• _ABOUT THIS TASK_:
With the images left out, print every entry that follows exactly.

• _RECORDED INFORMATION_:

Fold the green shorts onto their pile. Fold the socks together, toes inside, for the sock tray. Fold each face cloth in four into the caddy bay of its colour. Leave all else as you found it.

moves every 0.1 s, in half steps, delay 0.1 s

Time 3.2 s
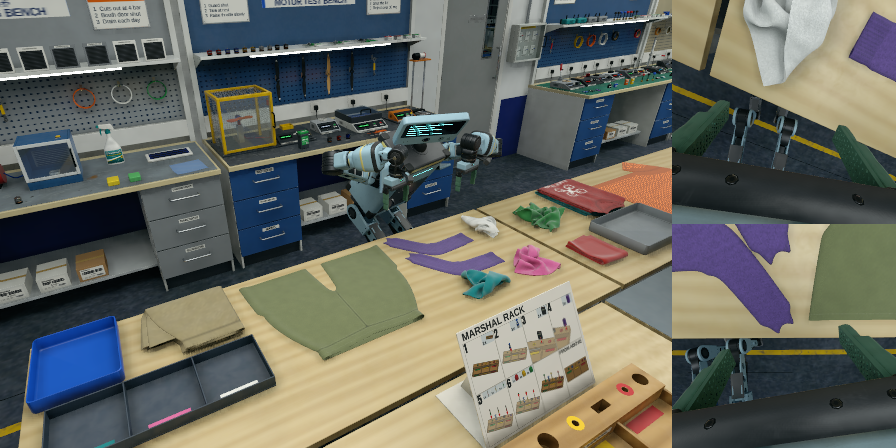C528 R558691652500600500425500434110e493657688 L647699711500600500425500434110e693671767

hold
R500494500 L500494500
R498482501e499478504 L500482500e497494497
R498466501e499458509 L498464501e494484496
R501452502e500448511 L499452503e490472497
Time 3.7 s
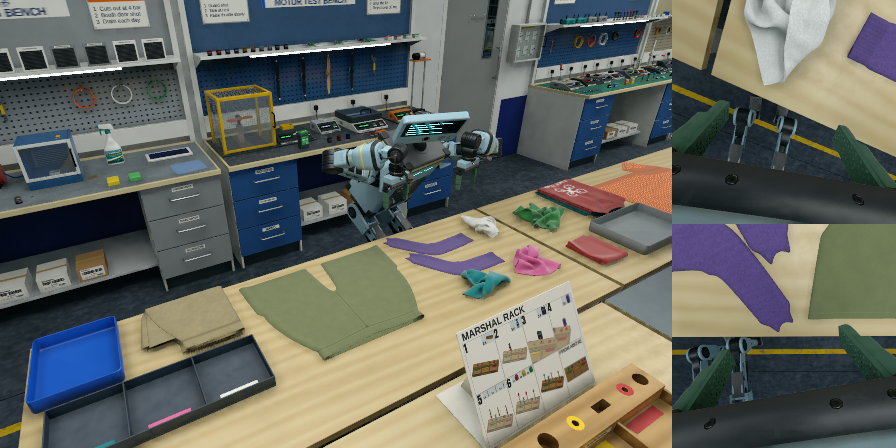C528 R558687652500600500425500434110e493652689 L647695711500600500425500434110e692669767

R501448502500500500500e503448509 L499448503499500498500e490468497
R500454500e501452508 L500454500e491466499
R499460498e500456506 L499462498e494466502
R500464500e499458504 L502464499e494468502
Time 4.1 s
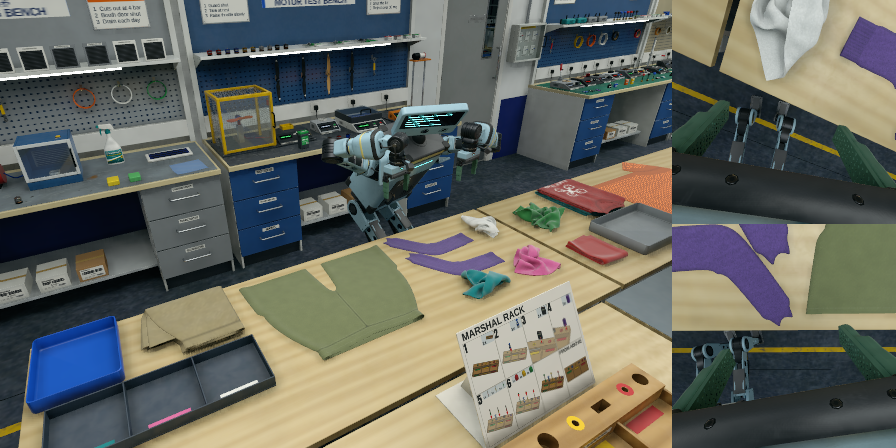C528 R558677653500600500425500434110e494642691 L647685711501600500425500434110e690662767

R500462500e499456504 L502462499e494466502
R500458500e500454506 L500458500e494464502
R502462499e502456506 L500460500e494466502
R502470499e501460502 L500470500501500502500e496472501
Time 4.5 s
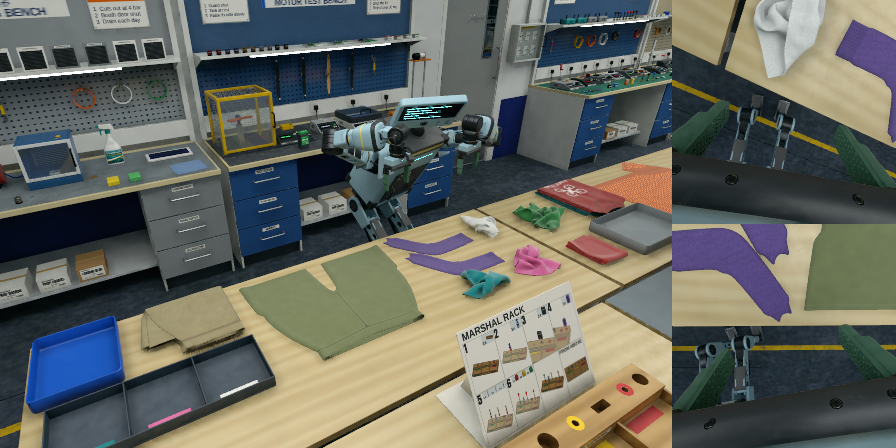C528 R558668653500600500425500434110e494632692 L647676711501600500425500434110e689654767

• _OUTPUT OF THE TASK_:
Fold the green shorts onto their pile. Fold the socks together, toes inside, for the sock tray. Fold each face cloth in four into the caddy bay of its colour. Leave all else as you found it.

moves every 0.1 s, in half steps, delay 0.1 s

Time 3.2 s
C528 R558691652500600500425500434110e493657688 L647699711500600500425500434110e693671767

hold
R500494500 L500494500
R498482501e499478504 L500482500e497494497
R498466501e499458509 L498464501e494484496
R501452502e500448511 L499452503e490472497
Time 3.7 s
C528 R558687652500600500425500434110e493652689 L647695711500600500425500434110e692669767

R501448502500500500500e503448509 L499448503499500498500e490468497
R500454500e501452508 L500454500e491466499
R499460498e500456506 L499462498e494466502
R500464500e499458504 L502464499e494468502
Time 4.1 s
C528 R558677653500600500425500434110e494642691 L647685711501600500425500434110e690662767

R500462500e499456504 L502462499e494466502
R500458500e500454506 L500458500e494464502
R502462499e502456506 L500460500e494466502
R502470499e501460502 L500470500501500502500e496472501
Time 4.5 s
C528 R558668653500600500425500434110e494632692 L647676711501600500425500434110e689654767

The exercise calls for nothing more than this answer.